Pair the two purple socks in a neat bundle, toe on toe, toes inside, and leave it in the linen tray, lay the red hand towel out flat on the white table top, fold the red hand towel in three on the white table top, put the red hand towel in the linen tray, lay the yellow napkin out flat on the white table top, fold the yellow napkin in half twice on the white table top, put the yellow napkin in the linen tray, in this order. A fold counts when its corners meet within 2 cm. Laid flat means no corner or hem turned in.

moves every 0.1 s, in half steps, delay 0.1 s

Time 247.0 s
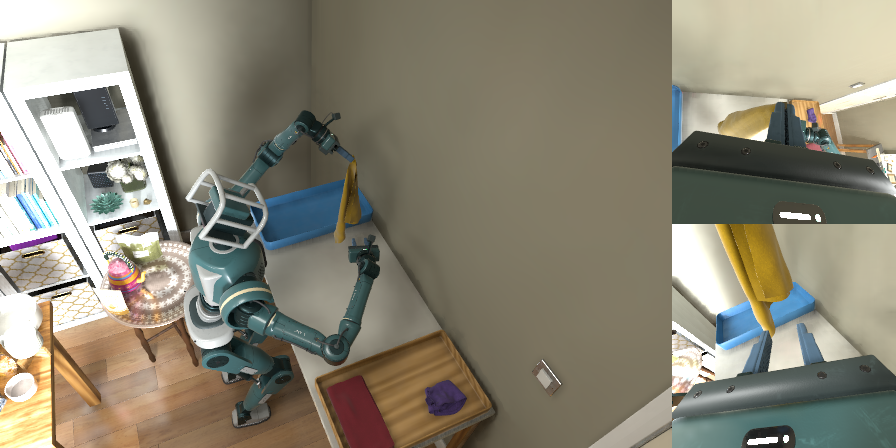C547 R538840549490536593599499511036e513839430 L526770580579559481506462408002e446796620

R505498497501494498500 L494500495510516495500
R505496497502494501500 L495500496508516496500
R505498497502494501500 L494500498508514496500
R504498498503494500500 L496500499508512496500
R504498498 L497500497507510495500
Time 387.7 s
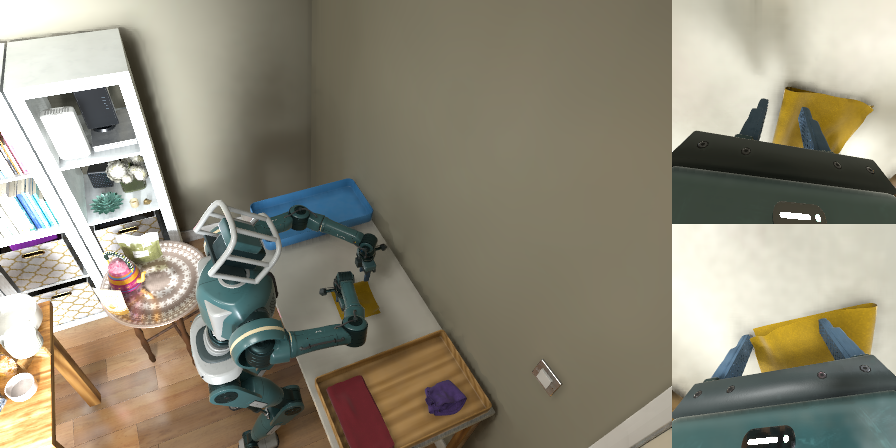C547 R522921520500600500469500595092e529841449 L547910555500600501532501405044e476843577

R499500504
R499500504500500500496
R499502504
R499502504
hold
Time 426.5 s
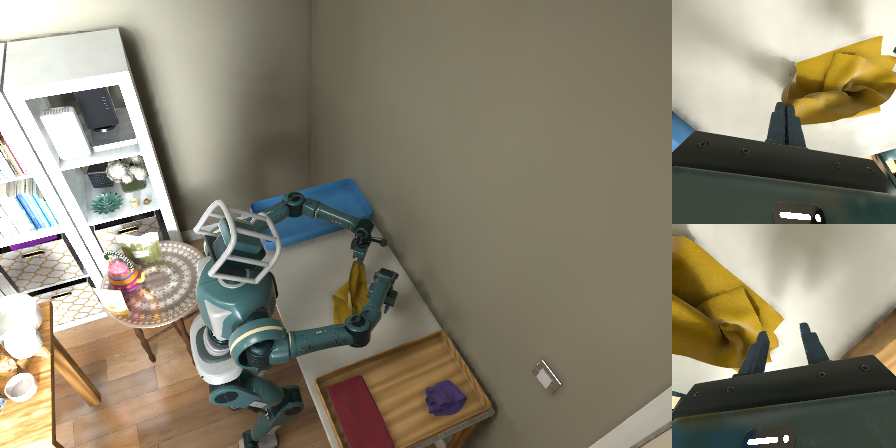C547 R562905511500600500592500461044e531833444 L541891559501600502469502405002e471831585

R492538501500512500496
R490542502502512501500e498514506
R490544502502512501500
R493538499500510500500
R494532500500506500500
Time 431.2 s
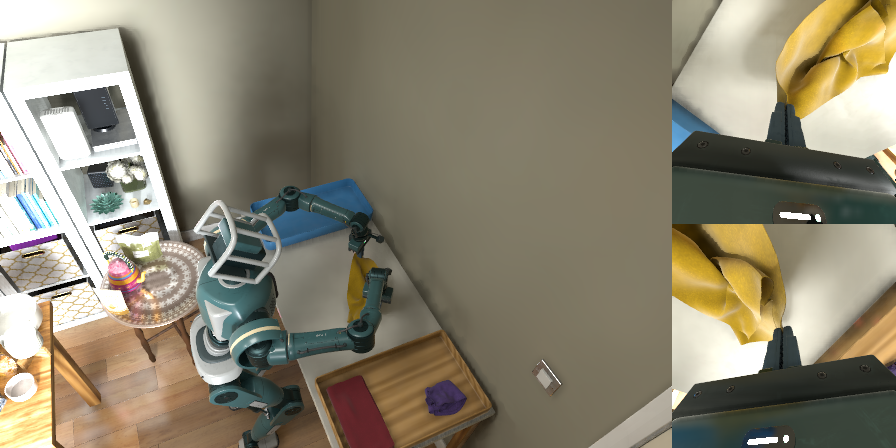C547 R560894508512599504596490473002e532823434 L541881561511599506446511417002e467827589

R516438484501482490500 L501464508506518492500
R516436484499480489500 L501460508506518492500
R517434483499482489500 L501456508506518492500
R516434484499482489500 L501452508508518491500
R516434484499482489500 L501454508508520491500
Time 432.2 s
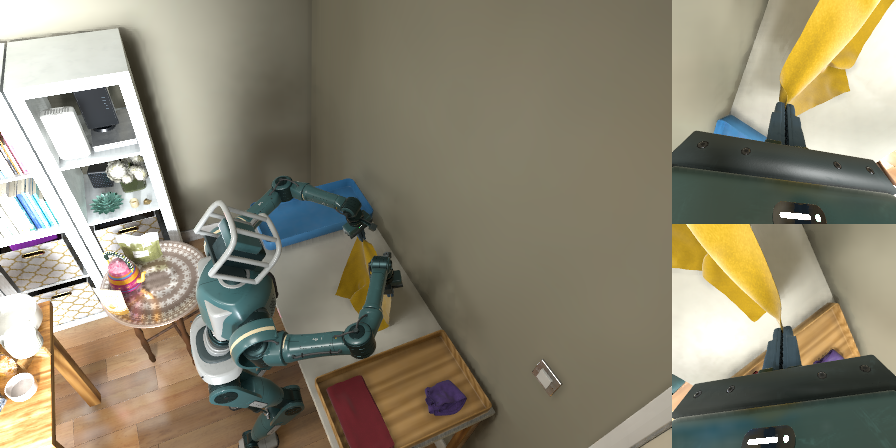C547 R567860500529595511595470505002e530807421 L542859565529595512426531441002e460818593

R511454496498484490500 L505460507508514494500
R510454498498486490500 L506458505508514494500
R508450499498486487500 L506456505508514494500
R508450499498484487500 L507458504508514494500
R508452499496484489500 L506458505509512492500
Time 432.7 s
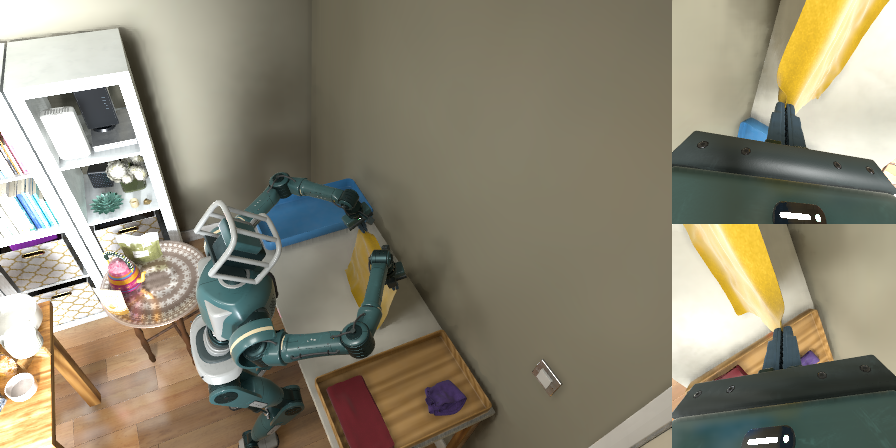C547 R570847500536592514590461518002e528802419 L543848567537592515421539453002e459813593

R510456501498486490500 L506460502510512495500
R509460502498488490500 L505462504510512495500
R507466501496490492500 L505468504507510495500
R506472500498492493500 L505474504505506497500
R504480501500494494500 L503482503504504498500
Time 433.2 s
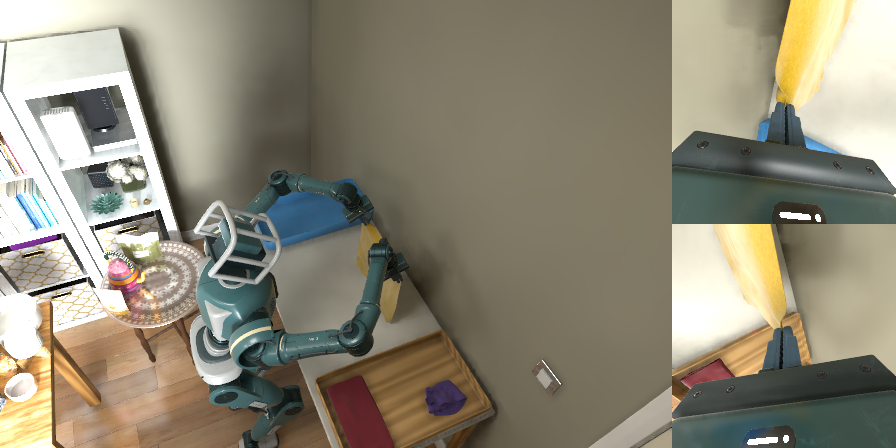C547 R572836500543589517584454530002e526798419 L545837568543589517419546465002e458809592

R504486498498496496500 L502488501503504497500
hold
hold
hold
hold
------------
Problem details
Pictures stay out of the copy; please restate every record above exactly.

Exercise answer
Pair the two purple socks in a neat bundle, toe on toe, toes inside, and leave it in the linen tray, lay the red hand towel out flat on the white table top, fold the red hand towel in three on the white table top, put the red hand towel in the linen tray, lay the yellow napkin out flat on the white table top, fold the yellow napkin in half twice on the white table top, put the yellow napkin in the linen tray, in this order. A fold counts when its corners meet within 2 cm. Laid flat means no corner or hem turned in.

moves every 0.1 s, in half steps, delay 0.1 s

Time 247.0 s
C547 R538840549490536593599499511036e513839430 L526770580579559481506462408002e446796620

R505498497501494498500 L494500495510516495500
R505496497502494501500 L495500496508516496500
R505498497502494501500 L494500498508514496500
R504498498503494500500 L496500499508512496500
R504498498 L497500497507510495500
Time 387.7 s
C547 R522921520500600500469500595092e529841449 L547910555500600501532501405044e476843577

R499500504
R499500504500500500496
R499502504
R499502504
hold
Time 426.5 s
C547 R562905511500600500592500461044e531833444 L541891559501600502469502405002e471831585

R492538501500512500496
R490542502502512501500e498514506
R490544502502512501500
R493538499500510500500
R494532500500506500500
Time 431.2 s
C547 R560894508512599504596490473002e532823434 L541881561511599506446511417002e467827589

R516438484501482490500 L501464508506518492500
R516436484499480489500 L501460508506518492500
R517434483499482489500 L501456508506518492500
R516434484499482489500 L501452508508518491500
R516434484499482489500 L501454508508520491500
Time 432.2 s
C547 R567860500529595511595470505002e530807421 L542859565529595512426531441002e460818593

R511454496498484490500 L505460507508514494500
R510454498498486490500 L506458505508514494500
R508450499498486487500 L506456505508514494500
R508450499498484487500 L507458504508514494500
R508452499496484489500 L506458505509512492500
Time 432.7 s
C547 R570847500536592514590461518002e528802419 L543848567537592515421539453002e459813593

R510456501498486490500 L506460502510512495500
R509460502498488490500 L505462504510512495500
R507466501496490492500 L505468504507510495500
R506472500498492493500 L505474504505506497500
R504480501500494494500 L503482503504504498500
Time 433.2 s
C547 R572836500543589517584454530002e526798419 L545837568543589517419546465002e458809592

R504486498498496496500 L502488501503504497500
hold
hold
hold
hold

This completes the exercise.